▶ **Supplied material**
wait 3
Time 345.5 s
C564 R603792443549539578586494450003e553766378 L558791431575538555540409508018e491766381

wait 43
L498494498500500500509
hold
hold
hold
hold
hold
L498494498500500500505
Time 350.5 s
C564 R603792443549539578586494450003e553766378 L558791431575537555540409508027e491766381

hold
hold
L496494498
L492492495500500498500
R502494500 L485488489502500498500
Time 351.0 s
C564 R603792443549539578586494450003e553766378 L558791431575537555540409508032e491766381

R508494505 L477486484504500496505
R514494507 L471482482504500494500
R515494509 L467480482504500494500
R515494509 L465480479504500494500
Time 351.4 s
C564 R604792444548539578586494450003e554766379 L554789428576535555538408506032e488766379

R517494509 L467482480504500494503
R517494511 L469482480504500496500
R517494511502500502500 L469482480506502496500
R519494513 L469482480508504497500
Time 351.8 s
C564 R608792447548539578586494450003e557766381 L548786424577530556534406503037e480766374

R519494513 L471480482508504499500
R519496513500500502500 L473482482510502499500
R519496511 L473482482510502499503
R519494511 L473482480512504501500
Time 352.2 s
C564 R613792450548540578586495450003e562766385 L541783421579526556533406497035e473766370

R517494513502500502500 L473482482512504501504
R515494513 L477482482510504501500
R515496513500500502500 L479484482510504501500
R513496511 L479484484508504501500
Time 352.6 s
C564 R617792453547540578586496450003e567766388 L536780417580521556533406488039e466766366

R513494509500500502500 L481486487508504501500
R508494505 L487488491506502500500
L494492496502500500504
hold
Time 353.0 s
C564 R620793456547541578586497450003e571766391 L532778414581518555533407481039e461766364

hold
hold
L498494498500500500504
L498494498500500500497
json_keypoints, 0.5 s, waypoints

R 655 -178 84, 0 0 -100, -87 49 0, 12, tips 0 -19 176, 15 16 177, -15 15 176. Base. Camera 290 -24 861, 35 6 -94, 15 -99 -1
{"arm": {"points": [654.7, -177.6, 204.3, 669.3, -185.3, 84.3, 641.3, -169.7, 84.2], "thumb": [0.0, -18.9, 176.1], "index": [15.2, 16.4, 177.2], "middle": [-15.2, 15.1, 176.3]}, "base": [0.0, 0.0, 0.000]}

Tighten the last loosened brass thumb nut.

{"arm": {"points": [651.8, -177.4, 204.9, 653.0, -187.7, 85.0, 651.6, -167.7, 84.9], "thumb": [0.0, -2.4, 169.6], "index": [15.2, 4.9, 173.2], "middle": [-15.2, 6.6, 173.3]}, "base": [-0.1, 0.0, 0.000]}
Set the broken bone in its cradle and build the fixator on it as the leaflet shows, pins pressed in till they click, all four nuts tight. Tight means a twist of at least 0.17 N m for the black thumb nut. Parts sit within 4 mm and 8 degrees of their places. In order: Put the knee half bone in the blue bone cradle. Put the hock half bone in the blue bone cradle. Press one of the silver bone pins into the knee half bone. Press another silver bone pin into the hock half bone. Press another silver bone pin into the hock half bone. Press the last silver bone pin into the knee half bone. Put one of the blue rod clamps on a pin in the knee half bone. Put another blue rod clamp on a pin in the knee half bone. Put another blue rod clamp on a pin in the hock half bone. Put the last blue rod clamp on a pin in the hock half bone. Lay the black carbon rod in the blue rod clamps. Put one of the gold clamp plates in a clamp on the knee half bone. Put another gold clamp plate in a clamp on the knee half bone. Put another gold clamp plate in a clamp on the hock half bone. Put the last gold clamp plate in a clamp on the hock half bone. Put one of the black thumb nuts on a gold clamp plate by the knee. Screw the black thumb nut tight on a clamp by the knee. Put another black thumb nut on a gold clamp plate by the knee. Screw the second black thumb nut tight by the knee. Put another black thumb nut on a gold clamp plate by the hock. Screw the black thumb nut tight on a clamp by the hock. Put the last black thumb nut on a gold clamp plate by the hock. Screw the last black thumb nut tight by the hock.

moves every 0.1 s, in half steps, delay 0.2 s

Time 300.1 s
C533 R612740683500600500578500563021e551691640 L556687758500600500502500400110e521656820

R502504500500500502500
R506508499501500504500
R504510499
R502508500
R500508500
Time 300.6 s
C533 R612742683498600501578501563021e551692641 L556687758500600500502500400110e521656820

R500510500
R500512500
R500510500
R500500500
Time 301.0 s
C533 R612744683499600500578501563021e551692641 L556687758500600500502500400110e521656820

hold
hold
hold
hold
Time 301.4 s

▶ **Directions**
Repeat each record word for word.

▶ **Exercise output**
wait 3
Time 345.5 s
C564 R603792443549539578586494450003e553766378 L558791431575538555540409508018e491766381

wait 43
L498494498500500500509
hold
hold
hold
hold
hold
L498494498500500500505
Time 350.5 s
C564 R603792443549539578586494450003e553766378 L558791431575537555540409508027e491766381

hold
hold
L496494498
L492492495500500498500
R502494500 L485488489502500498500
Time 351.0 s
C564 R603792443549539578586494450003e553766378 L558791431575537555540409508032e491766381

R508494505 L477486484504500496505
R514494507 L471482482504500494500
R515494509 L467480482504500494500
R515494509 L465480479504500494500
Time 351.4 s
C564 R604792444548539578586494450003e554766379 L554789428576535555538408506032e488766379

R517494509 L467482480504500494503
R517494511 L469482480504500496500
R517494511502500502500 L469482480506502496500
R519494513 L469482480508504497500
Time 351.8 s
C564 R608792447548539578586494450003e557766381 L548786424577530556534406503037e480766374

R519494513 L471480482508504499500
R519496513500500502500 L473482482510502499500
R519496511 L473482482510502499503
R519494511 L473482480512504501500
Time 352.2 s
C564 R613792450548540578586495450003e562766385 L541783421579526556533406497035e473766370

R517494513502500502500 L473482482512504501504
R515494513 L477482482510504501500
R515496513500500502500 L479484482510504501500
R513496511 L479484484508504501500
Time 352.6 s
C564 R617792453547540578586496450003e567766388 L536780417580521556533406488039e466766366

R513494509500500502500 L481486487508504501500
R508494505 L487488491506502500500
L494492496502500500504
hold
Time 353.0 s
C564 R620793456547541578586497450003e571766391 L532778414581518555533407481039e461766364

hold
hold
L498494498500500500504
L498494498500500500497
json_keypoints, 0.5 s, waypoints

R 655 -178 84, 0 0 -100, -87 49 0, 12, tips 0 -19 176, 15 16 177, -15 15 176. Base. Camera 290 -24 861, 35 6 -94, 15 -99 -1
{"arm": {"points": [654.7, -177.6, 204.3, 669.3, -185.3, 84.3, 641.3, -169.7, 84.2], "thumb": [0.0, -18.9, 176.1], "index": [15.2, 16.4, 177.2], "middle": [-15.2, 15.1, 176.3]}, "base": [0.0, 0.0, 0.000]}

Tighten the last loosened brass thumb nut.

{"arm": {"points": [651.8, -177.4, 204.9, 653.0, -187.7, 85.0, 651.6, -167.7, 84.9], "thumb": [0.0, -2.4, 169.6], "index": [15.2, 4.9, 173.2], "middle": [-15.2, 6.6, 173.3]}, "base": [-0.1, 0.0, 0.000]}
Set the broken bone in its cradle and build the fixator on it as the leaflet shows, pins pressed in till they click, all four nuts tight. Tight means a twist of at least 0.17 N m for the black thumb nut. Parts sit within 4 mm and 8 degrees of their places. In order: Put the knee half bone in the blue bone cradle. Put the hock half bone in the blue bone cradle. Press one of the silver bone pins into the knee half bone. Press another silver bone pin into the hock half bone. Press another silver bone pin into the hock half bone. Press the last silver bone pin into the knee half bone. Put one of the blue rod clamps on a pin in the knee half bone. Put another blue rod clamp on a pin in the knee half bone. Put another blue rod clamp on a pin in the hock half bone. Put the last blue rod clamp on a pin in the hock half bone. Lay the black carbon rod in the blue rod clamps. Put one of the gold clamp plates in a clamp on the knee half bone. Put another gold clamp plate in a clamp on the knee half bone. Put another gold clamp plate in a clamp on the hock half bone. Put the last gold clamp plate in a clamp on the hock half bone. Put one of the black thumb nuts on a gold clamp plate by the knee. Screw the black thumb nut tight on a clamp by the knee. Put another black thumb nut on a gold clamp plate by the knee. Screw the second black thumb nut tight by the knee. Put another black thumb nut on a gold clamp plate by the hock. Screw the black thumb nut tight on a clamp by the hock. Put the last black thumb nut on a gold clamp plate by the hock. Screw the last black thumb nut tight by the hock.

moves every 0.1 s, in half steps, delay 0.2 s

Time 300.1 s
C533 R612740683500600500578500563021e551691640 L556687758500600500502500400110e521656820

R502504500500500502500
R506508499501500504500
R504510499
R502508500
R500508500
Time 300.6 s
C533 R612742683498600501578501563021e551692641 L556687758500600500502500400110e521656820

R500510500
R500512500
R500510500
R500500500
Time 301.0 s
C533 R612744683499600500578501563021e551692641 L556687758500600500502500400110e521656820

hold
hold
hold
hold
Time 301.4 s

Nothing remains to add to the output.